В начале 2010-х поиск обрел форму, для нас неожиданную и странную. Болотная – это тоже реакция на перестроечное время, но реакция положительная. Болотная – бунт человека, осознавшего себя свободным, а общество, в котором он живет, несвободным. Это выступление по сути своей антисистемное: за свободу и западничество как русскую традицию. Не случайно националистический консенсус «верхов» и масс образца 2014 года является в основе своей антимайданным и антиболотным.

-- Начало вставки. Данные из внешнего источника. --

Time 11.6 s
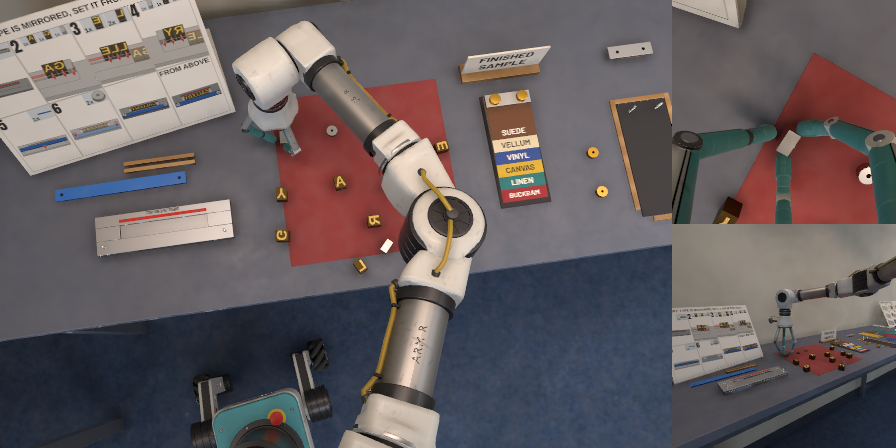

Внутренний выбор в пользу несвободы получил и внешнее оформление. Россия закрывается. Мы (как сообщество) отказываемся от решения тех проблем, с которыми был связан очередной выход в мир. Изоляция – это капитуляция, признание своей несовместимости с современностью. Поэтому мы сейчас так заняты кем и чем угодно, зациклены на других (соседях, плохих и хороших, бывших друзьях, исторических врагах) и совершенно забыли о себе, о своем настоящем. Потому и внешний мир воспринимаем как чужой и враждебный. Милитаризация/мобилизация (в тех или иных формах) – необходимое условие для реанимации «порядка несвободы». Он наиболее эффективен именно в ситуации чрезвычайщины.
* * *
Курс России на несвободу/изоляцию грозит тем, что страна может оказаться на каких-то уж совсем последних рубежах. Отрезвляющий инстинкт выживания рано или поздно вернет нас из миражей прошлого в настоящее, из изоляции – в мир, в современность. Но какой ценой будет оплачен такой поворот?